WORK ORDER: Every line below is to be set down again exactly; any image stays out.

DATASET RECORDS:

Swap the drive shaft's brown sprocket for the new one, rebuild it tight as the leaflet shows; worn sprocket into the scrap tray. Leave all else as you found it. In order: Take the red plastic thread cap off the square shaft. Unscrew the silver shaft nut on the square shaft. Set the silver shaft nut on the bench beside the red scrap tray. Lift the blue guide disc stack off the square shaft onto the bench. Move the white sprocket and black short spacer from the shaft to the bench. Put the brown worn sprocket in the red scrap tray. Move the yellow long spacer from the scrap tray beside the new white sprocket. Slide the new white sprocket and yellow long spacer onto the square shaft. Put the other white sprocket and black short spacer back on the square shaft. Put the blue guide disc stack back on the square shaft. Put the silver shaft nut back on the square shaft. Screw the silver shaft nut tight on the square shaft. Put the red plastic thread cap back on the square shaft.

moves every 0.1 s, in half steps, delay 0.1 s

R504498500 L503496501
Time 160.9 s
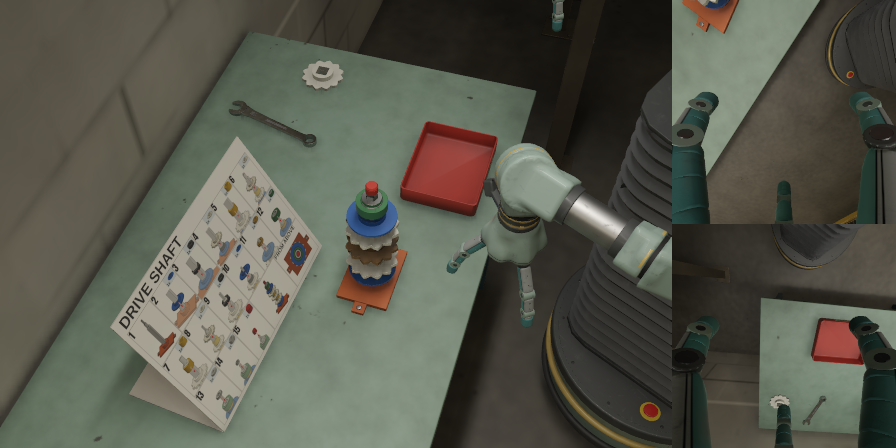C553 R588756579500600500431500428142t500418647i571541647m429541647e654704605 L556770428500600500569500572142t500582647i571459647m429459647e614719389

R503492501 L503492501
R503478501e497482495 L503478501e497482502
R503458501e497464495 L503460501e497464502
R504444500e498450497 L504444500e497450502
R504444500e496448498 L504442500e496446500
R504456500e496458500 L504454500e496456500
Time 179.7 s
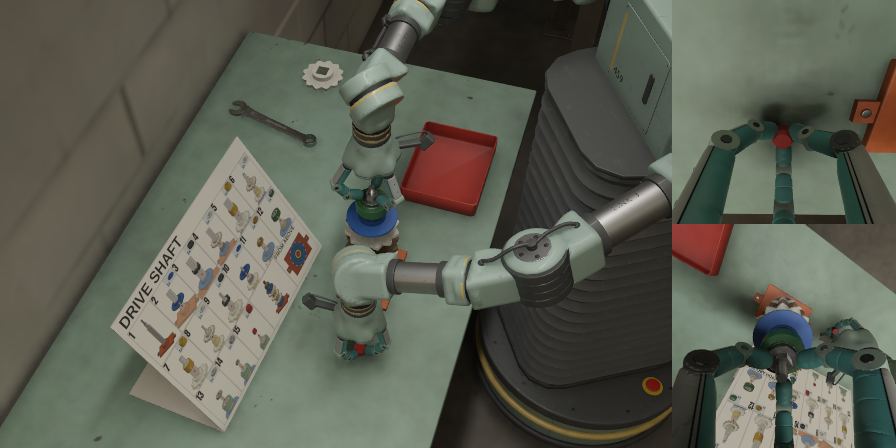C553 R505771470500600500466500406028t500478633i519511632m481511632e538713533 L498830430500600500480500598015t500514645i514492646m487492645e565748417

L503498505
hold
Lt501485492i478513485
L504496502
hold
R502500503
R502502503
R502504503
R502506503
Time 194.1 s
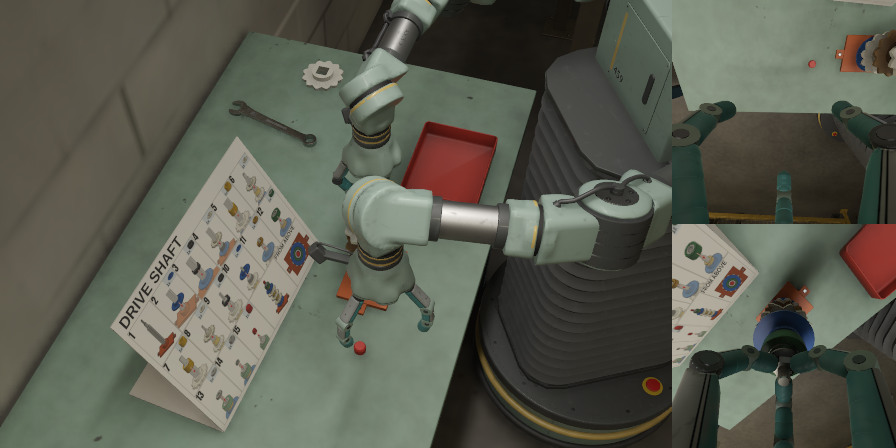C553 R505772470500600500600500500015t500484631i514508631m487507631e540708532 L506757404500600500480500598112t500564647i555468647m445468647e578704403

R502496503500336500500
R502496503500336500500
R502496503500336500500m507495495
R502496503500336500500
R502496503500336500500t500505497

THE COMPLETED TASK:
Swap the drive shaft's brown sprocket for the new one, rebuild it tight as the leaflet shows; worn sprocket into the scrap tray. Leave all else as you found it. In order: Take the red plastic thread cap off the square shaft. Unscrew the silver shaft nut on the square shaft. Set the silver shaft nut on the bench beside the red scrap tray. Lift the blue guide disc stack off the square shaft onto the bench. Move the white sprocket and black short spacer from the shaft to the bench. Put the brown worn sprocket in the red scrap tray. Move the yellow long spacer from the scrap tray beside the new white sprocket. Slide the new white sprocket and yellow long spacer onto the square shaft. Put the other white sprocket and black short spacer back on the square shaft. Put the blue guide disc stack back on the square shaft. Put the silver shaft nut back on the square shaft. Screw the silver shaft nut tight on the square shaft. Put the red plastic thread cap back on the square shaft.

moves every 0.1 s, in half steps, delay 0.1 s

R504498500 L503496501
Time 160.9 s
C553 R588756579500600500431500428142t500418647i571541647m429541647e654704605 L556770428500600500569500572142t500582647i571459647m429459647e614719389

R503492501 L503492501
R503478501e497482495 L503478501e497482502
R503458501e497464495 L503460501e497464502
R504444500e498450497 L504444500e497450502
R504444500e496448498 L504442500e496446500
R504456500e496458500 L504454500e496456500
Time 179.7 s
C553 R505771470500600500466500406028t500478633i519511632m481511632e538713533 L498830430500600500480500598015t500514645i514492646m487492645e565748417

L503498505
hold
Lt501485492i478513485
L504496502
hold
R502500503
R502502503
R502504503
R502506503
Time 194.1 s
C553 R505772470500600500600500500015t500484631i514508631m487507631e540708532 L506757404500600500480500598112t500564647i555468647m445468647e578704403

R502496503500336500500
R502496503500336500500
R502496503500336500500m507495495
R502496503500336500500
R502496503500336500500t500505497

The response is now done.